Eu sempre ouvia no rádio que todo mundo precisa fazer a inspeção veicular. Meu marido já tinha feito no carro dele. Faltava a pessoa aqui.
Sou uma dessas pessoas que entram em pânico quando precisam lidar com a burocracia. Eu me contorço, choro, esperneio e, no final, como não tenho quem faça as tarefas por mim, acabo fazendo. Em geral a dor de fazer é menor do que o pavor da pressão.

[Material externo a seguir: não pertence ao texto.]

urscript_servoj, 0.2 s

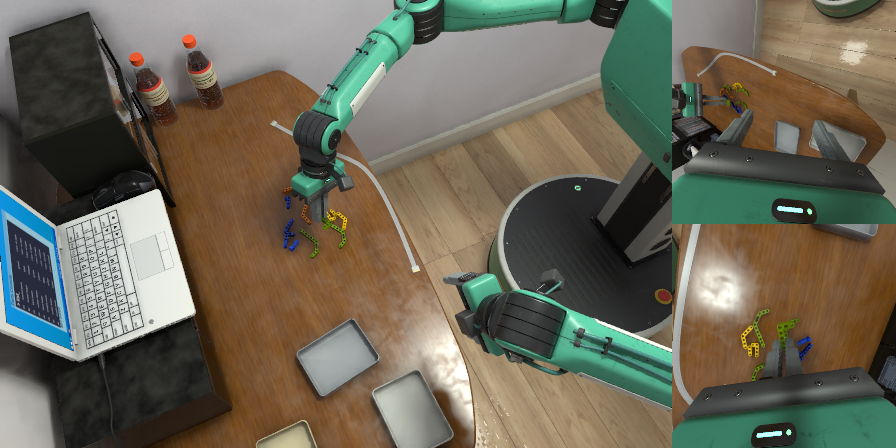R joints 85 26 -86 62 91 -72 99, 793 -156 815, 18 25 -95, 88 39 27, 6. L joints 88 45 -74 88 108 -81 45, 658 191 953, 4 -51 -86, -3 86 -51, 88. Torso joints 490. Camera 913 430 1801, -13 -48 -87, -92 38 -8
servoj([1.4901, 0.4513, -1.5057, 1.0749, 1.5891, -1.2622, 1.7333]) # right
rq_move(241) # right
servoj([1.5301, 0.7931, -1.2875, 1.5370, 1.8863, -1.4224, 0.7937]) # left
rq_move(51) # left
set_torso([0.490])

Além dessa ojeriza natural a tudo o que pertence ao universo da ‘papelada’ e das obrigações legais, tenho um agravante. Meu pai fazia essas coisas do mundo automotivo para mim. Era a forma que ele tinha de compensar meu erro primário, o de não ter nascido menino. Se estivesse vivo, meu pai teria agendado a inspeção e me acompanhado até lá. Ou, talvez, teria marcado no mesmo dia que eu para irmos juntos com nossos carros.

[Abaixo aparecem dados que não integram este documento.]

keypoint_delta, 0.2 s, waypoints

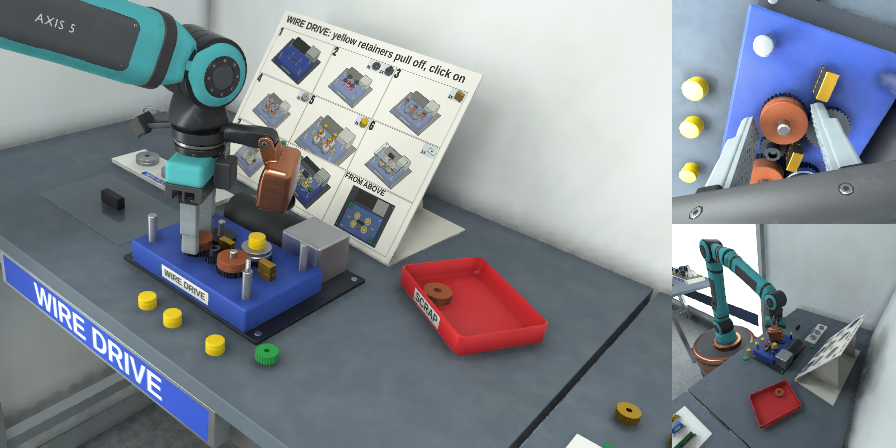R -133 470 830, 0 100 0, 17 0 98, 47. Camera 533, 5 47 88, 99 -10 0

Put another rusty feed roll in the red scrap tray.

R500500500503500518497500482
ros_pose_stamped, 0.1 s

Entrei no site e agendei a inspeção pra depois da semana de férias. Depois do aniversário. Porém, como diz meu amigo Beto Feres, um dia o dia chega. Por isso, se você não quiser fazer uma coisa, não marque. Ou, se a coisa for compulsório, marque logo para livrar-se do compromisso. Marcar para muito depois não adianta nada, só adia o sofrimento. Porque um dia, o dia chega mesmo.
O dia chegou. Ontem à noite eu já estava toda agitada, planejando a manhã.
Minha casa está em reforma e eu preciso sempre me localizar, pra saber se o sapata está dentro ou fora do galão de tinta, se as chaves do carro estão embaixo ou em cima dos jornais forrando o chão da sala. Felizmente, encontrei tudo o que precisava, junto com os ossos dos cachorros. Hoje, por exemplo, só para dar uma ideia, estão aqui em casa:
.Meu marido (1), eu (2), meu filho (3), milha filha (4), Ronaldo (consertando a rede, 5), Marcos (o encanador, 6), Meire (minha empregada, 7), Gabi (a filha dela 8), Michelle (a irmã a Meire, 9), dois pintores (10 e 11). Otto e Lilly, cachorros, mas contam como seres vivos, portanto, 12 e 13. É muita perna, muita pata, muita movimentação. E, claro, teremos ainda hoje mais 5 ou 6 pessoas das prateleiras e o arquiteto. Acho que, com um pouco de sorte, chegaremos a 20 pessoas no apartamento. Se o povo da prateleira falhar, o volume será garantido pelas amigas da minha filha que virão em casa mais tarde, para dormir. Sempre tem um lugarzinho a mais embaixo dos escombros.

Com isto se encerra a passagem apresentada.